Conventional thermal limit calculations use statistical uncertainty factors to ensure conservatism. Important data sources include real-time reactor conditions such as percent rated power, percent rated flow, inlet moderator temperature, core pressure, and control blade positions that track reactivity and localized power peaking thermal margins in the form of Critical Power Ratio (CPR), Maximum Average Planar Linear Heat Generation Rate (MAPLHGR), and Maximum Fraction of Linear Power Density (MFLPD). These data points are compared against pre-determined operating limits to assess how much margin remains before exceeding safe thresholds. The inability of traditional methods to fully reconcile offline and online estimates often results in either excess conservatism or operational problems.

=== Advanced computational techniques ===
Recent advances in computational modeling have introduced more sophisticated approaches to thermal limit prediction. One emerging method involves machine learning, which uses historical fuel cycle data and core simulation results to improve offline estimates. By analyzing past reactor performance, these models create surrogate predictions that better match real-time conditions. A deep neural network trained using both theoretical and observed data can correct for the systematic errors inherent in offline calculations.

Beyond machine learning, probabilistic modeling techniques are now used to refine uncertainty estimates. These approaches distinguish between variations that occur across the entire core, those that occur on a specific plate, and those that occur at an individual spot. Engineers can achieve more accurate predictions of thermal behavior by accounting for these different levels of variability.

Multiphysics simulations represent another major advancement. Instead of focusing on single aspects of reactor physics, multiphysics models integrate neutron transport, heat conduction, and fluid dynamics into a unified framework. This offers a more detailed understanding of how power and heat interact within the reactor core.

=== Artificial intelligence ===
The integration of artificial intelligence is changing how thermal limits are managed. AI-based optimization methods allow for more efficient reactor core designs, adjusting parameters dynamically to achieve better performance without sacrificing safety. Rapid evaluations of thousands of core configurations can be made by machine learning-based multiphysics emulators to significantly reduce computational time.

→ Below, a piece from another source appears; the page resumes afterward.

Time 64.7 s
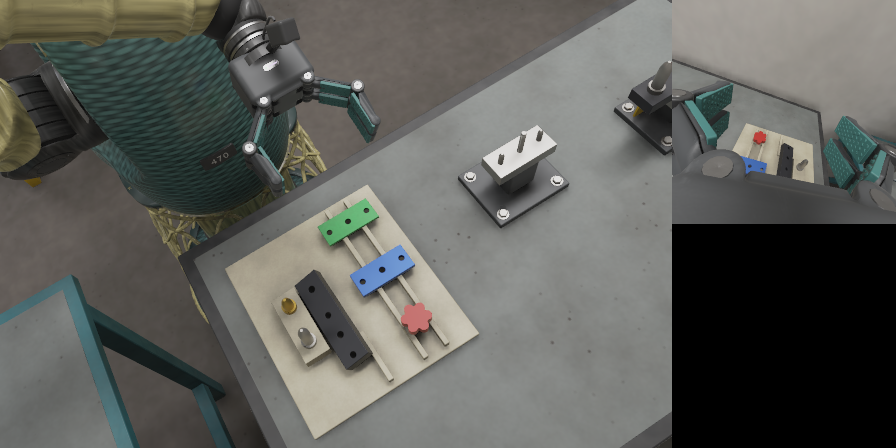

AI tools which work with real-time reactor data are also being deployed by nuclear fuel engineers. These systems identify patterns that may indicate changes in thermal behavior by continuously analyzing sensor data. For example, utilities such as Constellation Energy have implemented AI monitoring systems that detect anomalies in sensor readings, allowing operators to make adjustments before thermal limits are exceeded. The growing role of AI in nuclear engineering is expected to improve predictive accuracy which would directly reduce operational costs.

== Regulatory oversight ==
Nuclear regulators such as the United States' Nuclear Regulatory Commission impose strict requirements on thermal limit compliance. Reactor operators must carefully monitor core conditions to ensure that power levels remain within approved margins. If regulated thermal limits are exceeded, these agencies can impose significant penalties, including fines and forced shutdowns. A reactor taken offline for safety violations can incur substantial financial losses, making compliance a serious matter of both safety and economic necessity.